Villafranca Tirrena ( ME ) - Italy
Website : http://jampy.tumblr.com
Joined : September 29, 2006
Chi l'avrebbe mai detto che un esempio di qualità del rock-grunge melodico venga dal sud-ovest della Germania?
Ebbene si, i Raindog non sono americani, ma tedeschi, e il loro groove prende fin dalle prime battute di "Head Over Heels", un pezzo romantico e struggente. La somiglianza della voce del cantante con quella del miglior Eddie Vedder (quello di Ten, o di Vitalogy) è la prima cosa che viene in mente. Il livello qualitativo della band viene subito a galla in "Heroin(e)", dove il rock incalza e la voce graffiante di Ulli Ecker esplode in tutta la sua potenza, accompagnata da un coretto nell'accattivante refrain.
Si torna sul romanticismo con "Meet Yourself", e ancora una volta la voce di Ecker è la protagonista, che abbinata ad una qualità delle registrazioni quasi professionale rende l'ascolto fluido e immaginifico. Ad ascoltare questo album ci si può facilmente immaginare in corsa nel deserto del Nevada su una grossa cabrio americana, e quando la musica ti stimola l'immaginazione vuol dire che siamo di fronte ad un lavoro ben fatto.

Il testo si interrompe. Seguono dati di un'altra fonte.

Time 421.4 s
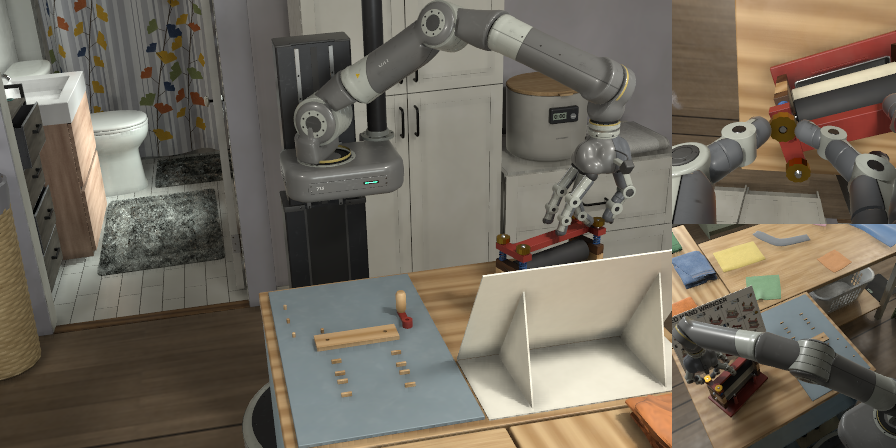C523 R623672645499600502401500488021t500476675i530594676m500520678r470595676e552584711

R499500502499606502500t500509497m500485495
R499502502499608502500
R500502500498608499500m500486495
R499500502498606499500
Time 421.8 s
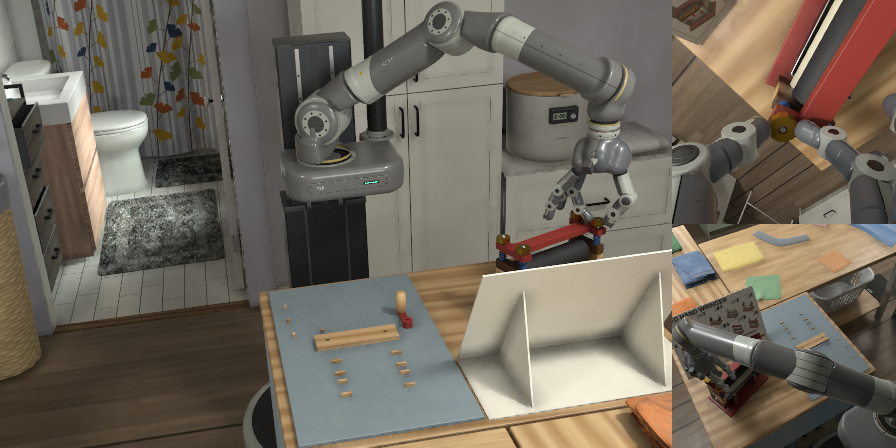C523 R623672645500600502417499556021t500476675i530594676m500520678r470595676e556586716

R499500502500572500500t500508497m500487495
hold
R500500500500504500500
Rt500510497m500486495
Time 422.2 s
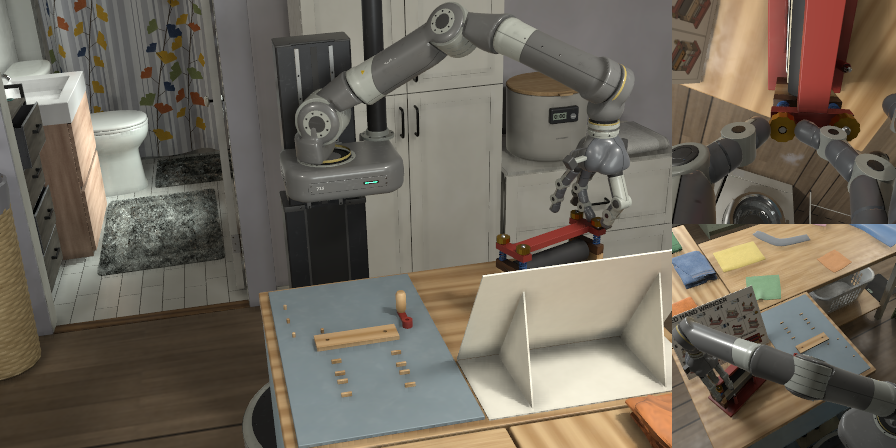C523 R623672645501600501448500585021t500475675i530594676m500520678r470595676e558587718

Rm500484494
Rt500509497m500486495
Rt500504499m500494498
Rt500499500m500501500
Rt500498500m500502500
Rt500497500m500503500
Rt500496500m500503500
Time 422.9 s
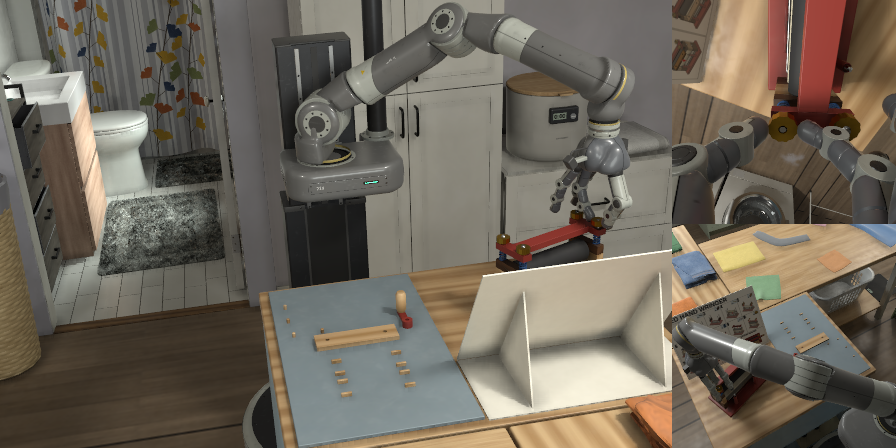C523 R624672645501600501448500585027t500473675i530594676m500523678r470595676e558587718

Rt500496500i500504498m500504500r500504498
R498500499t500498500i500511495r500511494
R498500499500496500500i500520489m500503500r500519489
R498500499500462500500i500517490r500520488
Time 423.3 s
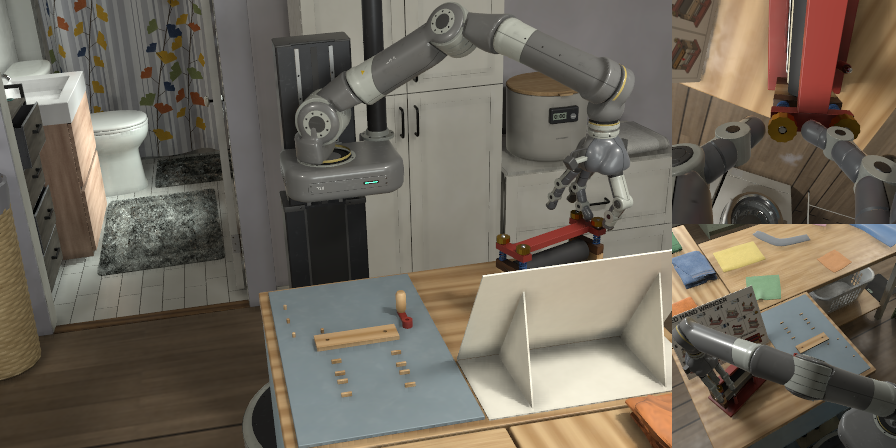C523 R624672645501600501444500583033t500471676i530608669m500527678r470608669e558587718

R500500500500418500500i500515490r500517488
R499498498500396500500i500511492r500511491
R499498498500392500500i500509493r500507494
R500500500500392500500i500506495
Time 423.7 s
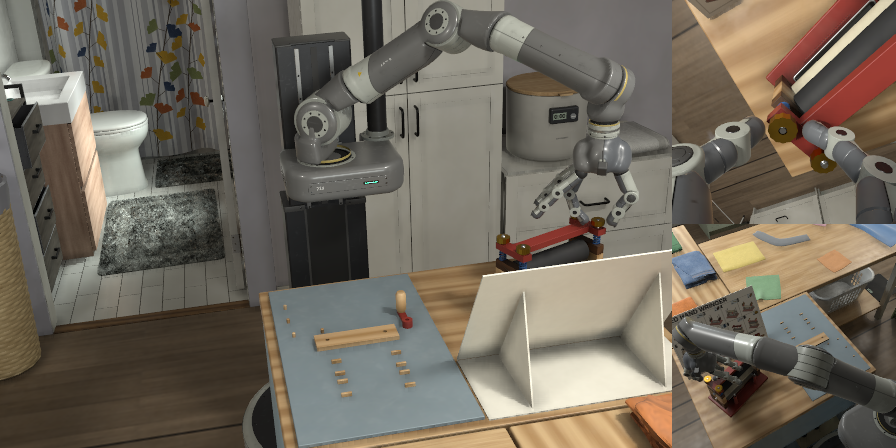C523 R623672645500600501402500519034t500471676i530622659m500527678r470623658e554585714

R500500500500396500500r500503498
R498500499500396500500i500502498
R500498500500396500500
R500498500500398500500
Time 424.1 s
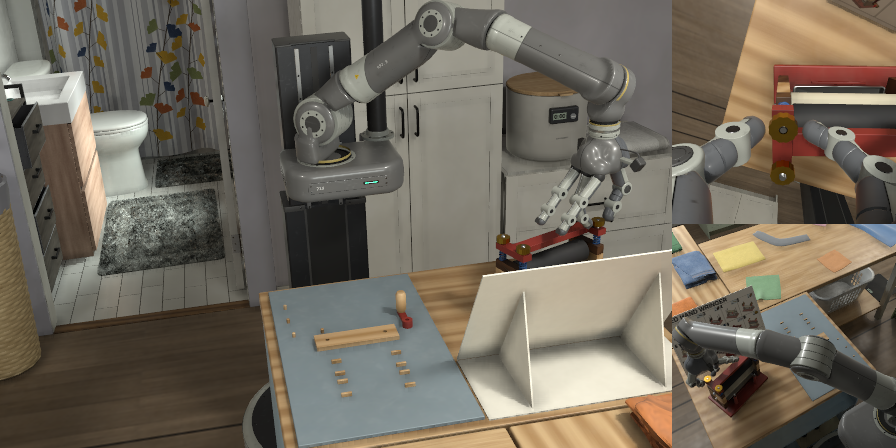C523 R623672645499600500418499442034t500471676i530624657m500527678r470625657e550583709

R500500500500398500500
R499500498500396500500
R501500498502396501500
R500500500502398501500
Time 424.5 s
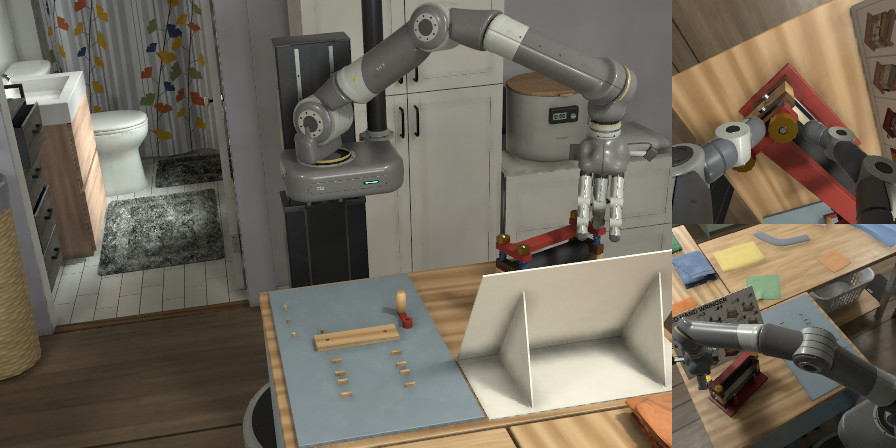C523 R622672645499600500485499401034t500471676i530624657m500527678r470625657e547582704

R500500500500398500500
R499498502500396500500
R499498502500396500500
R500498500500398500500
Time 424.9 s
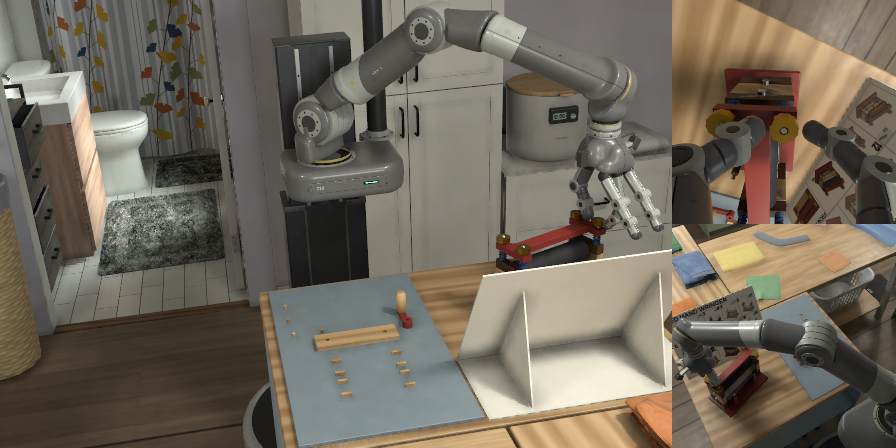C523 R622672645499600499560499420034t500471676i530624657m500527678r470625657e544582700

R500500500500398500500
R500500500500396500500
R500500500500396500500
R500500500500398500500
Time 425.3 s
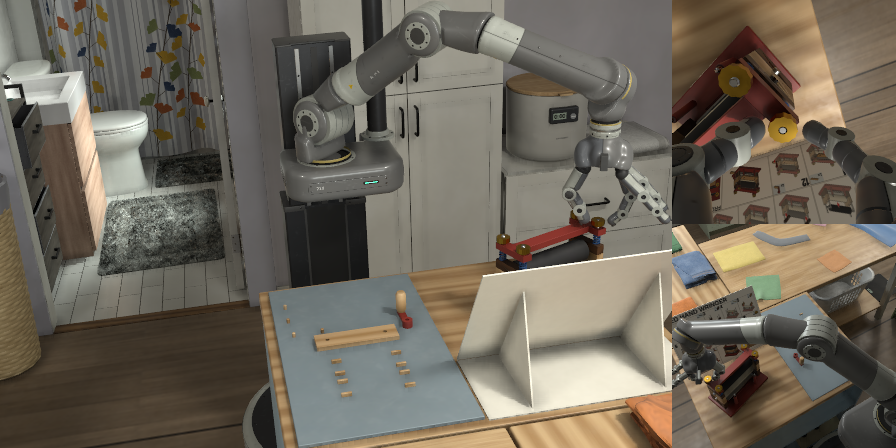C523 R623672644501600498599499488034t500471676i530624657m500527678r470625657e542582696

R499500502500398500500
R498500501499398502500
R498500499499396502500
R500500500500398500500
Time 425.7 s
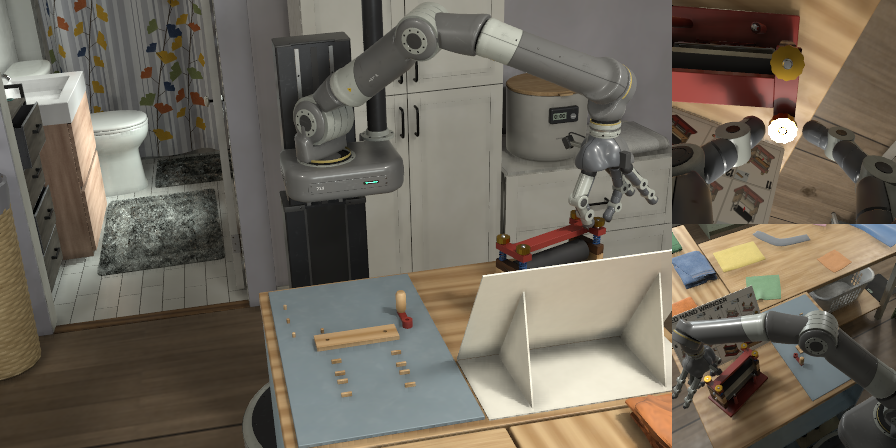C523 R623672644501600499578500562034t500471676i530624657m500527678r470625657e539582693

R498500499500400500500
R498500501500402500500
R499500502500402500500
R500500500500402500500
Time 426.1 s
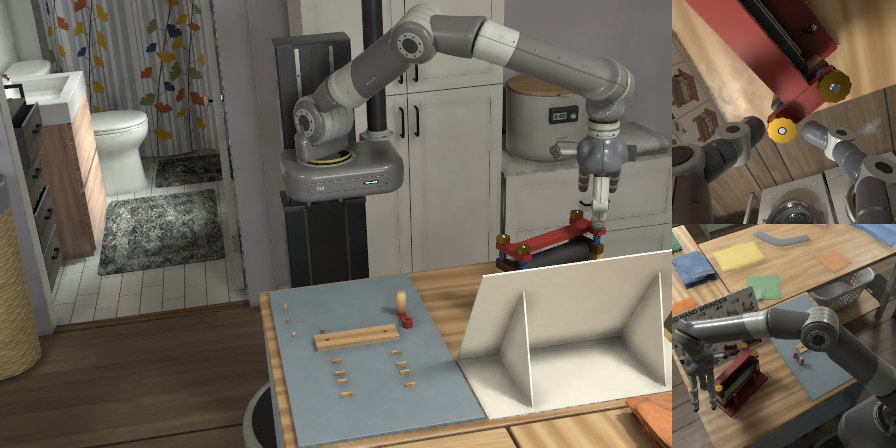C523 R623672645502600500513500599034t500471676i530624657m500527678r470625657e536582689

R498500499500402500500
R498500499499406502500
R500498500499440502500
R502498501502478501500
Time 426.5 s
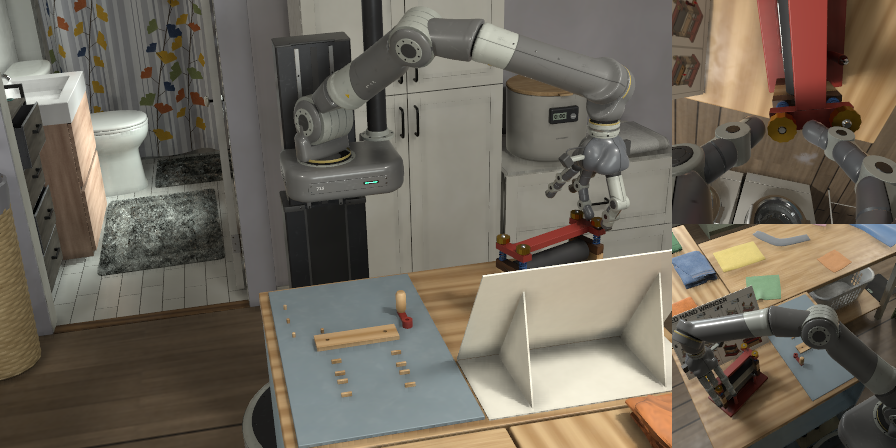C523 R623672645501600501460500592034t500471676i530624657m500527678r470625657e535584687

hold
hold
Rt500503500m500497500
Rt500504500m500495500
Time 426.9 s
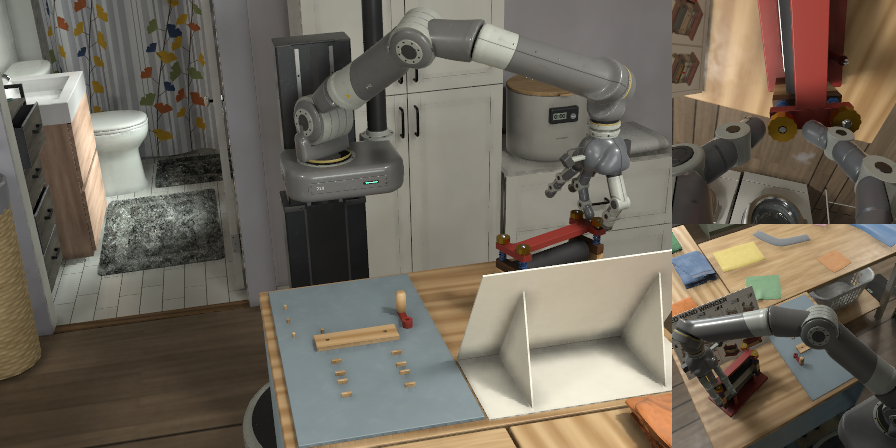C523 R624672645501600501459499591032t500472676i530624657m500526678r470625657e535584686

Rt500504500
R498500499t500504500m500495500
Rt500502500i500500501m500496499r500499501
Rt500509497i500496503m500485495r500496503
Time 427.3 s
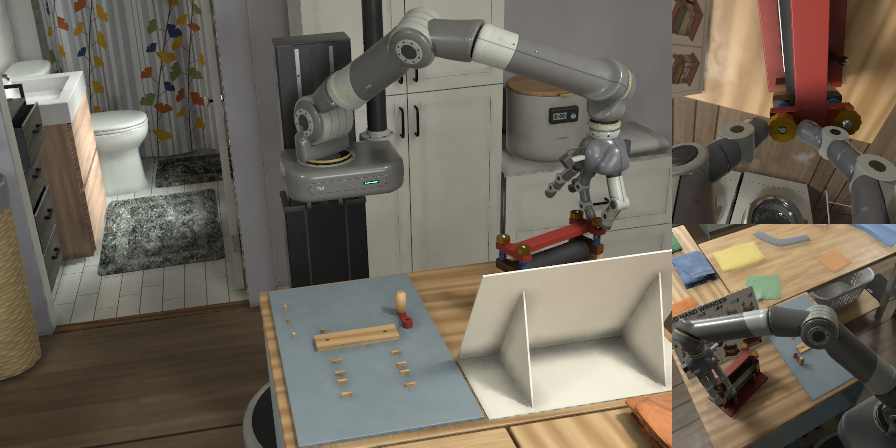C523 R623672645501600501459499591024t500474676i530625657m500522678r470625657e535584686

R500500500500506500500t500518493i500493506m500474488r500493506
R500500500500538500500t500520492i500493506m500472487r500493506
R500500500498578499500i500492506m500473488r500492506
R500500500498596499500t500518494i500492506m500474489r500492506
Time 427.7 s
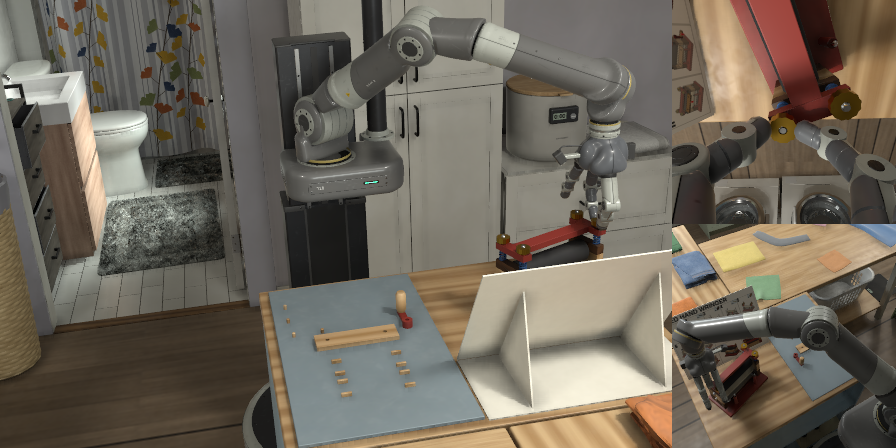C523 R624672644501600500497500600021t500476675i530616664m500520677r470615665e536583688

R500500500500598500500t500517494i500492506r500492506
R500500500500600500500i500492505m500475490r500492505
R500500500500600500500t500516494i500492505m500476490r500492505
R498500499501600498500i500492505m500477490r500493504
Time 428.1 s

Peccato che vi siano alcune cose che non convincono al 100%, nonostante, in generale il lavoro dei Raindog sia nel complesso più che convincente. In particolare vi sono delle piccole indecisioni (indecisioni, non errori veri e propri) del batterista in alcuni punti: come nella progressione di "Crush", e forse alcuni pezzi si somigliano troppo, come le intro di "Satellite" e "Salvation". "From Genes to Behaviour" si chiude ancora una volta con una ballata romantica, e questo forse ci lascia con l'amaro in bocca, visto che i Raindog danno il meglio proprio nei pezzi più ritmati.
Per chi nostalgicamente vorrebbe ritrovare i Pearl Jam più docili e più ispirati, questo album è un must. Da parte mia, provvederò ad inserirlo per intero nel mio lettore mp3.